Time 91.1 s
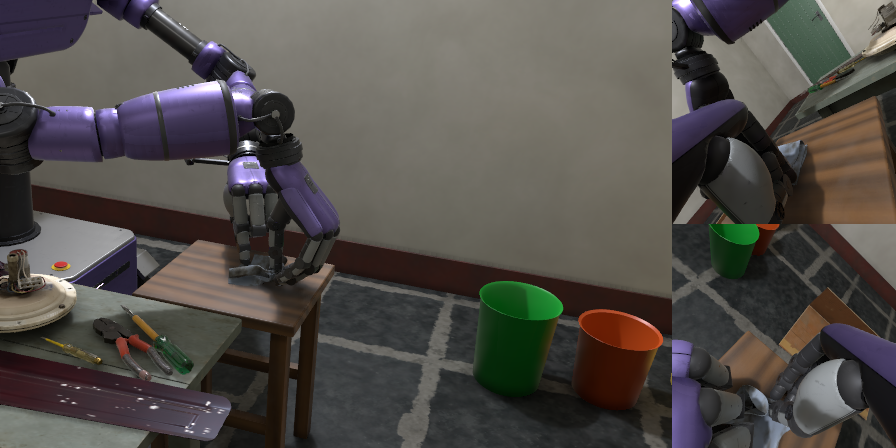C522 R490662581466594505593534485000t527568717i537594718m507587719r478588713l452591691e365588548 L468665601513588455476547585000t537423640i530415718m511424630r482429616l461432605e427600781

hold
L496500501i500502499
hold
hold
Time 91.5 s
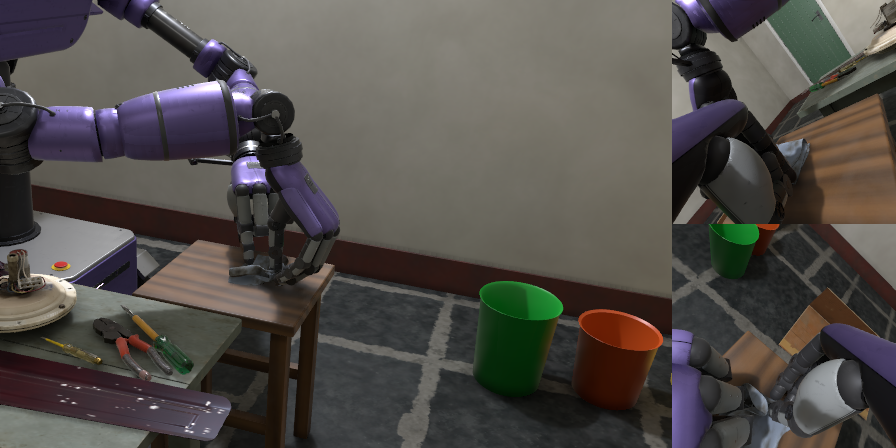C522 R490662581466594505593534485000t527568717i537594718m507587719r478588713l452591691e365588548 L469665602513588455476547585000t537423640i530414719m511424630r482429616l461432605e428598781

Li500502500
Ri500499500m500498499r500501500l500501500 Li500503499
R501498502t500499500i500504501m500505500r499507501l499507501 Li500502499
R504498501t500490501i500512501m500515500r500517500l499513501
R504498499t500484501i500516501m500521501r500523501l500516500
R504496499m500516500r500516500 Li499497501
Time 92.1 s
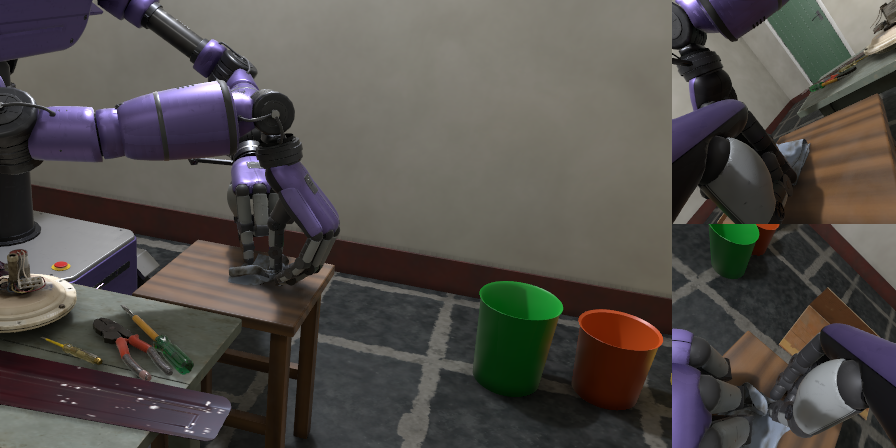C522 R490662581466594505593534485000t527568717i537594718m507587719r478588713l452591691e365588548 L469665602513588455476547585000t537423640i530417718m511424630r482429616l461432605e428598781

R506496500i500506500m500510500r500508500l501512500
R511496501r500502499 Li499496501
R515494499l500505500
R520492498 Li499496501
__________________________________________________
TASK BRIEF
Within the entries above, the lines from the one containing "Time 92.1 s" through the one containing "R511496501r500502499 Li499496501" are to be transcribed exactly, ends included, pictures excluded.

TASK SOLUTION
Time 92.1 s
C522 R490662581466594505593534485000t527568717i537594718m507587719r478588713l452591691e365588548 L469665602513588455476547585000t537423640i530417718m511424630r482429616l461432605e428598781

R506496500i500506500m500510500r500508500l501512500
R511496501r500502499 Li499496501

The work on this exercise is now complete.